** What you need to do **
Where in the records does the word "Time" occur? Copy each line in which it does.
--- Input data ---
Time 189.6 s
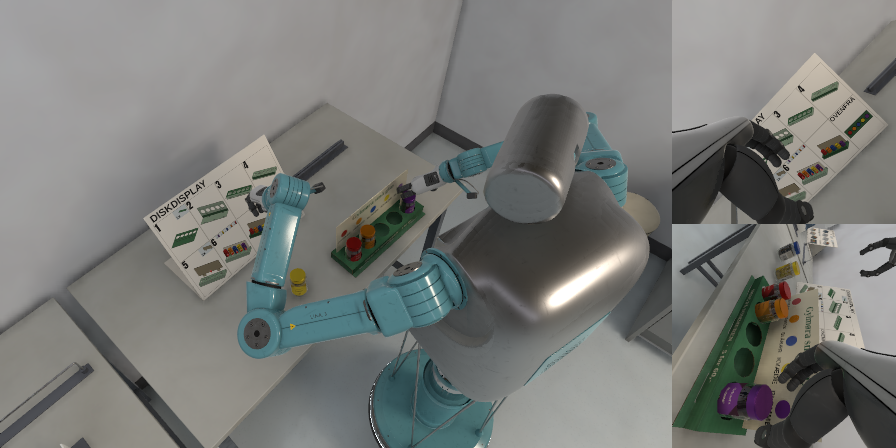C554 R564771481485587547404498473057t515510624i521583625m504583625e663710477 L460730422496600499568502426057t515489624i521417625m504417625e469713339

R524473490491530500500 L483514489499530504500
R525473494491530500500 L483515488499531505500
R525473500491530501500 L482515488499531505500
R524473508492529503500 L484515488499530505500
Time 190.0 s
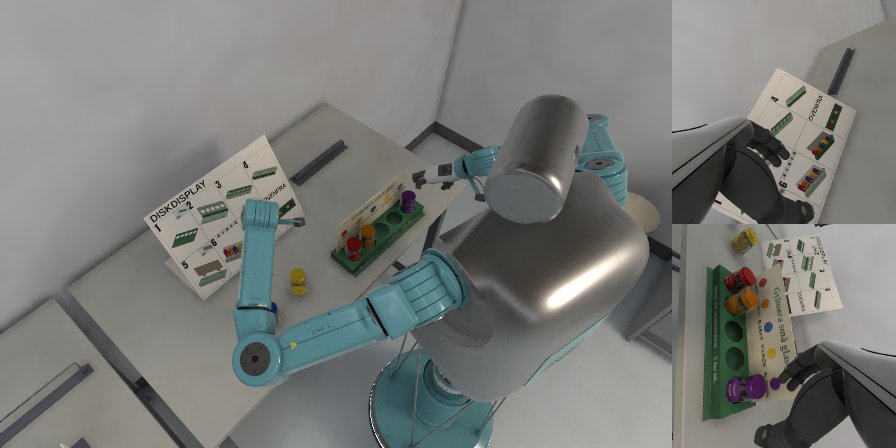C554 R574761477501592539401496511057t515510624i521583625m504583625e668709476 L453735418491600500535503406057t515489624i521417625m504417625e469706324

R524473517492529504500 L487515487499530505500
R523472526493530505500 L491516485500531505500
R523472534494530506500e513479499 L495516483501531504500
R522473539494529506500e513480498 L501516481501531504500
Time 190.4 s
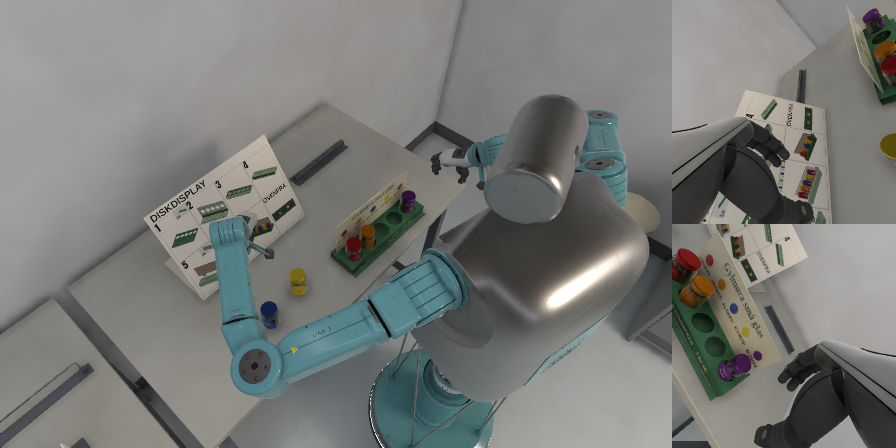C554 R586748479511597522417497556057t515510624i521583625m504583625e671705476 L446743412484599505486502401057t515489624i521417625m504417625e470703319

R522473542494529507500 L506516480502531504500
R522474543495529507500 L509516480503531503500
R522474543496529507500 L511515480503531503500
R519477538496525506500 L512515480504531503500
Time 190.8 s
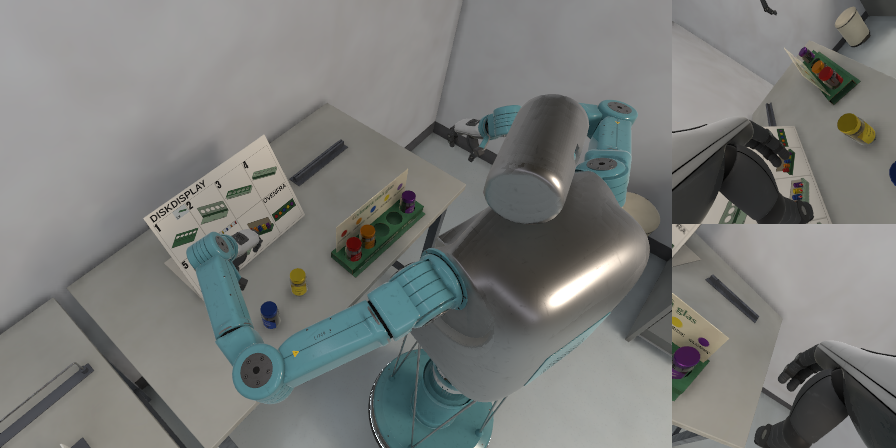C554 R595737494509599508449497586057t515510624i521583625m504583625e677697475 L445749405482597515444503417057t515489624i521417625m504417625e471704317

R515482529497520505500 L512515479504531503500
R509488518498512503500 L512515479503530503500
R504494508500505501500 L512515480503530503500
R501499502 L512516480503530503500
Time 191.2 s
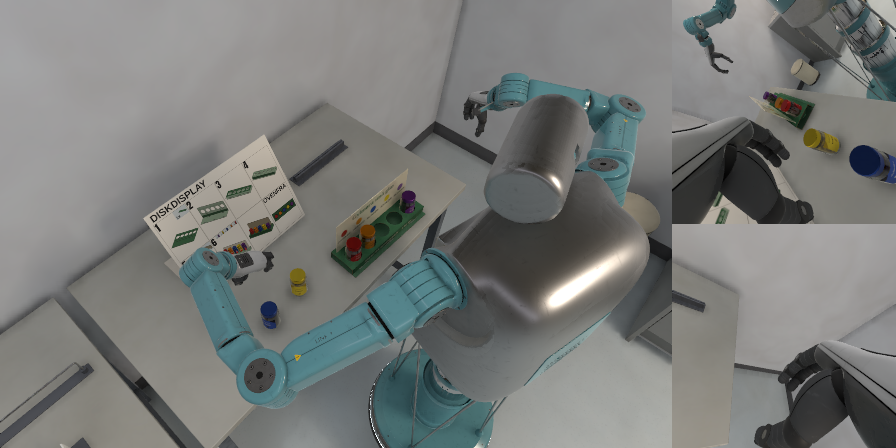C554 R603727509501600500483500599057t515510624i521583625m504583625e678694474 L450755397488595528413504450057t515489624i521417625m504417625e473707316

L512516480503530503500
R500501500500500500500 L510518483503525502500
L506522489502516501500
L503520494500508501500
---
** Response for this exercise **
Time 189.6 s
Time 190.0 s
Time 190.4 s
Time 190.8 s
Time 191.2 s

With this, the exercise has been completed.